So, lets be honest...I really like to know what's going on. There was a prospective student who called my college at least once a week and asked questions like: "what are the measurements of the beds?" "is there filtered water in the dorms?" and "what is dating like on campus?"
In fact, this student called so much that the Admissions receptionist knew her voice.
That student may or may not have been me.
When I took a job for Admissions, writing to students with questions about the school, it was as if I were talking to myself. Students asked all of these questions, and more. I guess we all struggle a bit with ambiguity.
The truth is, I'm never going to know what is going to happen, not in the next ten years, ten months or ten minutes. I might think that I have a good idea, I can plan and architect my life, but I really don't know. Ever.
I love how when something is a real struggle in your life you say things like: "God is really teaching me about [insert struggle] or "I'm learning about [struggle] lately." It makes it nice and boxy, and it may be true, but I just don't think it's that simple. Right now, as always, I'm struggling with ambiguity. At work, in my personal life, even in regards to what I'm packing for lunch tomorrow. I don't know, and while that is hard for me, me with my color-coded agenda (just kidding) and my ical synced to my ipod (not kidding), I know that sometimes life is better when it's a surprise. I might be a good life architect, but God is far more creative than I.
There are very few things that I remember about my Interpersonal Communication class freshman year at EWU. One thing I do remember: we talked about androgyny, and about how the human brain wants to put people into gender categories very much. However, a really sophisticated person can simply tell his or her brain that this distinction doesn't matter.
There are times when being okay with ambiguity can be good. I was thinking about a new wine that I got to try this week at work. It's an '09 vintage and won't be bottled for a good while. I can taste bits of perfection among the heavy oak chips, and heavy sourness. I can feel the sublime in the aftertaste.
I had a ballet teacher, my favorite, who used to say that to me all the time.
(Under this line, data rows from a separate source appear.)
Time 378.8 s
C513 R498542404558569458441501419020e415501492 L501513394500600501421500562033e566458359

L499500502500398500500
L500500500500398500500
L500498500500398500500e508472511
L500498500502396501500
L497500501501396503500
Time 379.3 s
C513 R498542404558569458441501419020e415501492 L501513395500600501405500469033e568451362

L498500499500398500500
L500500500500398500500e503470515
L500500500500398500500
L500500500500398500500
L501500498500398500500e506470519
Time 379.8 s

I'd be thinking of 14 things at once: the invisible string coming out of the top of my head like a puppet, my smile, pointed toes, turned out feet, pulled up knees, abdominals sucking in, being light on my feet and feeling the music, but using all of it...you get the picture. She would come over and observe my movements. When she was watching like that, I would give everything I had. "It's coming," she would say, and it always broke my heart.
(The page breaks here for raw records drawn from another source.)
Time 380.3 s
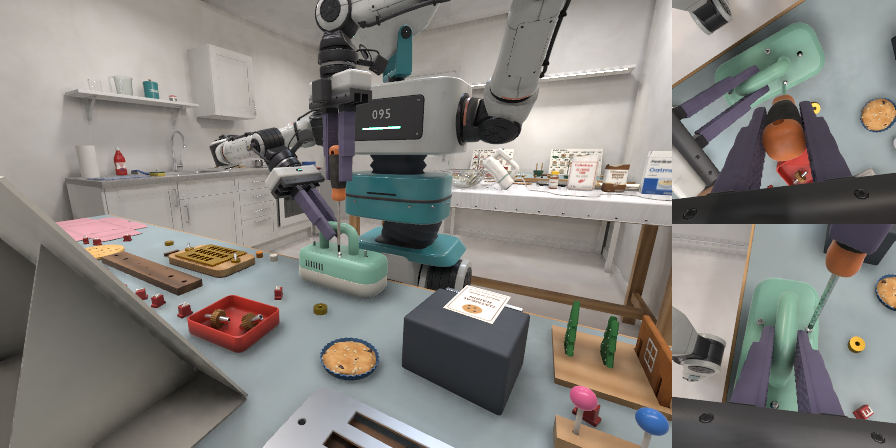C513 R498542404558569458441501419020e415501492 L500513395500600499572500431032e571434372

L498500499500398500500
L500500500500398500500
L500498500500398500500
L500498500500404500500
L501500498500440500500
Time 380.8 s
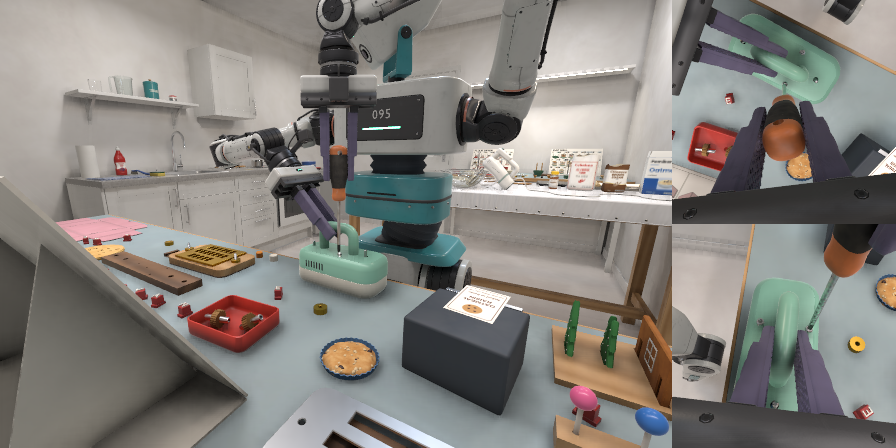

That's the thing about life. It's coming. Whether it's an amazing vintage, a gorgeous arabesque, or the rest of your life...even death. It's coming.
There is nothing ambiguous about that. It's the getting there, or having it come to you, that keeps you in the dark.
I'm walking forward without seeing much, prepared to stumble and trip over my pride. Maybe that's part of the point of ambiguity. If I give in to not knowing, I am choosing the opposite of The Fall. I know that I can't be like God, knowing good and evil. But He is, and does. I know that He has me on a need to know basis. Some things: I just don't need to know.